Add your description here
Project description
Mimic-Kit
中文文档 | English
Mimic-Kit is a black-box knowledge distillation scaffolding that helps you distill capabilities from powerful teacher models into smaller, more efficient student models.
Features
- 🤖 Teacher Model Generation: Use OpenAI API (or compatible APIs) to generate high-quality training data
- 🚀 Efficient Training: Built on ms-swift for streamlined model training
- 🧩 Flexible Tuning: Support both LoRA (parameter-efficient) and full fine-tuning
- ⚡ Performance Optimized: Integrated with DeepSpeed and Liger Kernel for accelerated training
- 💾 Smart Caching: Automatically cache API responses to save costs
- 📊 Multiple Data Formats: Support both chat and text completion formats
Quick Start
1. Installation
Option 1: Install from PyPI (Recommended)
pip install mimic-kit
Option 2: Install from source
# Clone the repository
git clone https://github.com/ECNU-innoSpark/EduRmDistill
cd mimic-kit
# Install dependencies using UV
uv sync
# Or with dev dependencies
uv sync --group dev
2. Initialize Configuration
uv run mimic init
This creates a config.yaml template.
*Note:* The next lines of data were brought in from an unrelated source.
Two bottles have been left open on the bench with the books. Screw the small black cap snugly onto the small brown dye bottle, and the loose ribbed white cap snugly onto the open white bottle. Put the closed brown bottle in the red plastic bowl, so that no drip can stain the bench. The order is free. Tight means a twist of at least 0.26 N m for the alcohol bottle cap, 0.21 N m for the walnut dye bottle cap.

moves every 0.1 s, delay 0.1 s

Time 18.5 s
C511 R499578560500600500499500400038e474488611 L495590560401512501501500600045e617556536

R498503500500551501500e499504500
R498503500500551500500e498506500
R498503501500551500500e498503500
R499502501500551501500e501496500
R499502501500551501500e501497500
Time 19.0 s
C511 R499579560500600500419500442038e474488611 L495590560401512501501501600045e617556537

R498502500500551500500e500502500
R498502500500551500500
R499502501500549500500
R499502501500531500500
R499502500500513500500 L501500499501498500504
Edit it to configure your teacher model, student model, and training parameters.
3. Prepare Your Data
Create a JSONL file with your prompts. Supports two formats:
Chat Format:
{"messages": [{"role": "user", "content": "Explain Python decorators"}]}
{"messages": [{"role": "user", "content": "How to reverse a linked list?"}]}
Text Completion Format:
{"text": "Python decorators are a powerful feature..."}
{"text": "To reverse a linked list, you need to..."}
4. Generate Training Data
uv run mimic generate
This sends your prompts to the teacher model and saves the generated responses as training data.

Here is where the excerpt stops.